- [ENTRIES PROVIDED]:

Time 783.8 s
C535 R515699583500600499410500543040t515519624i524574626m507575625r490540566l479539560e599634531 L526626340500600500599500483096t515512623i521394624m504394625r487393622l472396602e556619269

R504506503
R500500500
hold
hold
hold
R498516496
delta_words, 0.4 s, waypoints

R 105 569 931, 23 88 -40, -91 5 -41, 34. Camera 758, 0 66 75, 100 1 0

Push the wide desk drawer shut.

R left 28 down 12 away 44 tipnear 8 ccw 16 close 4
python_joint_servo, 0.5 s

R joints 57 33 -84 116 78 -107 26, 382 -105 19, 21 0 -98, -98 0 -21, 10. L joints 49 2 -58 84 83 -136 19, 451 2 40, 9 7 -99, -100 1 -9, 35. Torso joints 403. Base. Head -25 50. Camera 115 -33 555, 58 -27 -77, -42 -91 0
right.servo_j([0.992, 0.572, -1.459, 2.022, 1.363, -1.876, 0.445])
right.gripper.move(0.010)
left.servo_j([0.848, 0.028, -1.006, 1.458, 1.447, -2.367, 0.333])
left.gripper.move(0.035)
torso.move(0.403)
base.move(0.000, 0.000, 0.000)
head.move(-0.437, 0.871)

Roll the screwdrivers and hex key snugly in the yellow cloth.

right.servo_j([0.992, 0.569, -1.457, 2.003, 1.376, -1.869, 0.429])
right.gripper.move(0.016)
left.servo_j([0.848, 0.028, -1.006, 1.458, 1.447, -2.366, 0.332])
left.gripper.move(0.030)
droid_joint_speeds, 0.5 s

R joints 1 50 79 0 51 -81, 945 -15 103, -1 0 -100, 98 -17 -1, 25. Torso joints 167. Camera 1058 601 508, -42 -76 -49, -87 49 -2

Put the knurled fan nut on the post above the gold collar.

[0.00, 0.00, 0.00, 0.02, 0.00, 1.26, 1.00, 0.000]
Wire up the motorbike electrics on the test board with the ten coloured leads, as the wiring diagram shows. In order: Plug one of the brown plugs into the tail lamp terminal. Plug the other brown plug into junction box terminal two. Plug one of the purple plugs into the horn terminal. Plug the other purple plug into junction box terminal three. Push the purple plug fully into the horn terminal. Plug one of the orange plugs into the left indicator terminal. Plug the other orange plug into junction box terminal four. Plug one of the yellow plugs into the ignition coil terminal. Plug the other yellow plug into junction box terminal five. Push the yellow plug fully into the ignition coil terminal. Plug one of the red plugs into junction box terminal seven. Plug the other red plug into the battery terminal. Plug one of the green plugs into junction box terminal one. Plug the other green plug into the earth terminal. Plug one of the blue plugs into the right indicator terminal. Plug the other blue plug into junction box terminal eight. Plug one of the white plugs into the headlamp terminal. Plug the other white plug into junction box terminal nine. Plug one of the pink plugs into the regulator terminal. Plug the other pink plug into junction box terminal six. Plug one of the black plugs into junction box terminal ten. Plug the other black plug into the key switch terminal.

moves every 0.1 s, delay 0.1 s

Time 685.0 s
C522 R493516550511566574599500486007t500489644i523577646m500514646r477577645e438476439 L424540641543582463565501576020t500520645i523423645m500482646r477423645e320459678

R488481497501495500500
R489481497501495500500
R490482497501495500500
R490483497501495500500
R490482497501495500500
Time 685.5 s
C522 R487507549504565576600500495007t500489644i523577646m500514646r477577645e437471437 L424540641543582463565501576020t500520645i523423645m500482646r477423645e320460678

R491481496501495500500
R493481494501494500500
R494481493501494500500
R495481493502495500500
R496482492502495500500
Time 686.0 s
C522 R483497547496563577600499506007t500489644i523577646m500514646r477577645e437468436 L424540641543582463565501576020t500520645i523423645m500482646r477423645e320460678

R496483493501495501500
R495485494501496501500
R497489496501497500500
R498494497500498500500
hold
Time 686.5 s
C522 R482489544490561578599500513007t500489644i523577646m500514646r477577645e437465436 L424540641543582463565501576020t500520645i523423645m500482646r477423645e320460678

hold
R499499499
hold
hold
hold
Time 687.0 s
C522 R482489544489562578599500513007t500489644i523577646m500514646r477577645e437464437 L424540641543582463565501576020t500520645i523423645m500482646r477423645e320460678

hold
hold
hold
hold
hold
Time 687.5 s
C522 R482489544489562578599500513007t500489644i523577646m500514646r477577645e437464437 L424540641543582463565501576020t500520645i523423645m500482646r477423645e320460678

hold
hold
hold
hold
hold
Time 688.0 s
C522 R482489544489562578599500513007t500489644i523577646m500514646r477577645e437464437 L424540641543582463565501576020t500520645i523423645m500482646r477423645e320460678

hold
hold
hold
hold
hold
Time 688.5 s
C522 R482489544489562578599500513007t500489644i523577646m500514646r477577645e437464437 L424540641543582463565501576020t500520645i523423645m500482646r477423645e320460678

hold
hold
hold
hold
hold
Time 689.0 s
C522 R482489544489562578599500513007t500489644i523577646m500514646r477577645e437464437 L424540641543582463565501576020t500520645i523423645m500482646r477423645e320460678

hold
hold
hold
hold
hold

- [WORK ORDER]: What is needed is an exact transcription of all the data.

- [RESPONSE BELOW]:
Time 783.8 s
C535 R515699583500600499410500543040t515519624i524574626m507575625r490540566l479539560e599634531 L526626340500600500599500483096t515512623i521394624m504394625r487393622l472396602e556619269

R504506503
R500500500
hold
hold
hold
R498516496
delta_words, 0.4 s, waypoints

R 105 569 931, 23 88 -40, -91 5 -41, 34. Camera 758, 0 66 75, 100 1 0

Push the wide desk drawer shut.

R left 28 down 12 away 44 tipnear 8 ccw 16 close 4
python_joint_servo, 0.5 s

R joints 57 33 -84 116 78 -107 26, 382 -105 19, 21 0 -98, -98 0 -21, 10. L joints 49 2 -58 84 83 -136 19, 451 2 40, 9 7 -99, -100 1 -9, 35. Torso joints 403. Base. Head -25 50. Camera 115 -33 555, 58 -27 -77, -42 -91 0
right.servo_j([0.992, 0.572, -1.459, 2.022, 1.363, -1.876, 0.445])
right.gripper.move(0.010)
left.servo_j([0.848, 0.028, -1.006, 1.458, 1.447, -2.367, 0.333])
left.gripper.move(0.035)
torso.move(0.403)
base.move(0.000, 0.000, 0.000)
head.move(-0.437, 0.871)

Roll the screwdrivers and hex key snugly in the yellow cloth.

right.servo_j([0.992, 0.569, -1.457, 2.003, 1.376, -1.869, 0.429])
right.gripper.move(0.016)
left.servo_j([0.848, 0.028, -1.006, 1.458, 1.447, -2.366, 0.332])
left.gripper.move(0.030)
droid_joint_speeds, 0.5 s

R joints 1 50 79 0 51 -81, 945 -15 103, -1 0 -100, 98 -17 -1, 25. Torso joints 167. Camera 1058 601 508, -42 -76 -49, -87 49 -2

Put the knurled fan nut on the post above the gold collar.

[0.00, 0.00, 0.00, 0.02, 0.00, 1.26, 1.00, 0.000]
Wire up the motorbike electrics on the test board with the ten coloured leads, as the wiring diagram shows. In order: Plug one of the brown plugs into the tail lamp terminal. Plug the other brown plug into junction box terminal two. Plug one of the purple plugs into the horn terminal. Plug the other purple plug into junction box terminal three. Push the purple plug fully into the horn terminal. Plug one of the orange plugs into the left indicator terminal. Plug the other orange plug into junction box terminal four. Plug one of the yellow plugs into the ignition coil terminal. Plug the other yellow plug into junction box terminal five. Push the yellow plug fully into the ignition coil terminal. Plug one of the red plugs into junction box terminal seven. Plug the other red plug into the battery terminal. Plug one of the green plugs into junction box terminal one. Plug the other green plug into the earth terminal. Plug one of the blue plugs into the right indicator terminal. Plug the other blue plug into junction box terminal eight. Plug one of the white plugs into the headlamp terminal. Plug the other white plug into junction box terminal nine. Plug one of the pink plugs into the regulator terminal. Plug the other pink plug into junction box terminal six. Plug one of the black plugs into junction box terminal ten. Plug the other black plug into the key switch terminal.

moves every 0.1 s, delay 0.1 s

Time 685.0 s
C522 R493516550511566574599500486007t500489644i523577646m500514646r477577645e438476439 L424540641543582463565501576020t500520645i523423645m500482646r477423645e320459678

R488481497501495500500
R489481497501495500500
R490482497501495500500
R490483497501495500500
R490482497501495500500
Time 685.5 s
C522 R487507549504565576600500495007t500489644i523577646m500514646r477577645e437471437 L424540641543582463565501576020t500520645i523423645m500482646r477423645e320460678

R491481496501495500500
R493481494501494500500
R494481493501494500500
R495481493502495500500
R496482492502495500500
Time 686.0 s
C522 R483497547496563577600499506007t500489644i523577646m500514646r477577645e437468436 L424540641543582463565501576020t500520645i523423645m500482646r477423645e320460678

R496483493501495501500
R495485494501496501500
R497489496501497500500
R498494497500498500500
hold
Time 686.5 s
C522 R482489544490561578599500513007t500489644i523577646m500514646r477577645e437465436 L424540641543582463565501576020t500520645i523423645m500482646r477423645e320460678

hold
R499499499
hold
hold
hold
Time 687.0 s
C522 R482489544489562578599500513007t500489644i523577646m500514646r477577645e437464437 L424540641543582463565501576020t500520645i523423645m500482646r477423645e320460678

hold
hold
hold
hold
hold
Time 687.5 s
C522 R482489544489562578599500513007t500489644i523577646m500514646r477577645e437464437 L424540641543582463565501576020t500520645i523423645m500482646r477423645e320460678

hold
hold
hold
hold
hold
Time 688.0 s
C522 R482489544489562578599500513007t500489644i523577646m500514646r477577645e437464437 L424540641543582463565501576020t500520645i523423645m500482646r477423645e320460678

hold
hold
hold
hold
hold
Time 688.5 s
C522 R482489544489562578599500513007t500489644i523577646m500514646r477577645e437464437 L424540641543582463565501576020t500520645i523423645m500482646r477423645e320460678

hold
hold
hold
hold
hold
Time 689.0 s
C522 R482489544489562578599500513007t500489644i523577646m500514646r477577645e437464437 L424540641543582463565501576020t500520645i523423645m500482646r477423645e320460678

hold
hold
hold
hold
hold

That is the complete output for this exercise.